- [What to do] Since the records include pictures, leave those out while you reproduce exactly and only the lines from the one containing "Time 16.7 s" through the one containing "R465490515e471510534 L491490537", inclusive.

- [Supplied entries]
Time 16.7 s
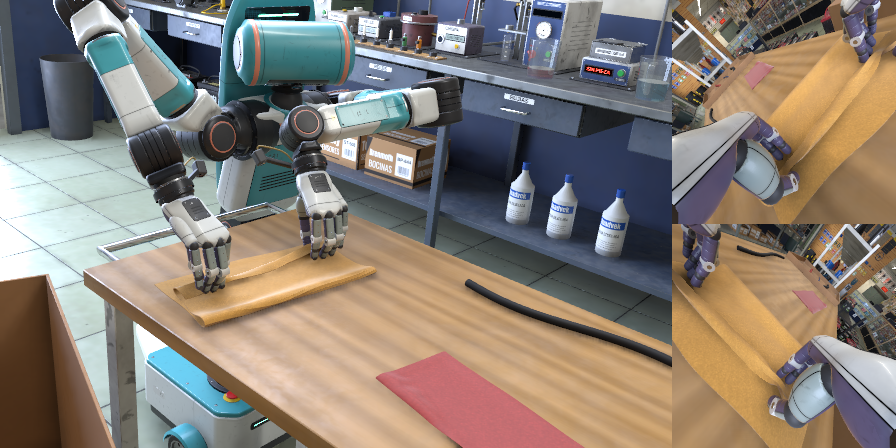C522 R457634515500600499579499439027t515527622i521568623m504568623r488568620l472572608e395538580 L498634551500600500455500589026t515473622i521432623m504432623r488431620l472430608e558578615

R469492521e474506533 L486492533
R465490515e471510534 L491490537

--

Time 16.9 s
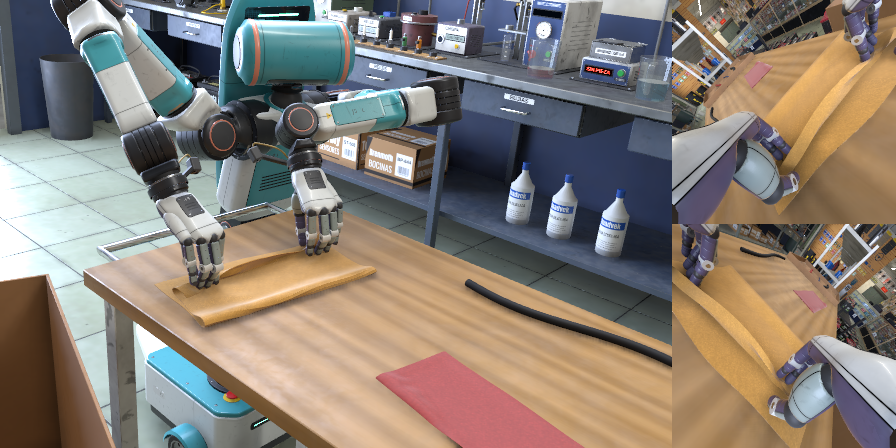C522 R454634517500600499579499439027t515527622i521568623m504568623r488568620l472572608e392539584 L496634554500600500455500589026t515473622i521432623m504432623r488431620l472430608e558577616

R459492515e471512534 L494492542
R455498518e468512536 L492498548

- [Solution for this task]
Time 16.7 s
C522 R457634515500600499579499439027t515527622i521568623m504568623r488568620l472572608e395538580 L498634551500600500455500589026t515473622i521432623m504432623r488431620l472430608e558578615

R469492521e474506533 L486492533
R465490515e471510534 L491490537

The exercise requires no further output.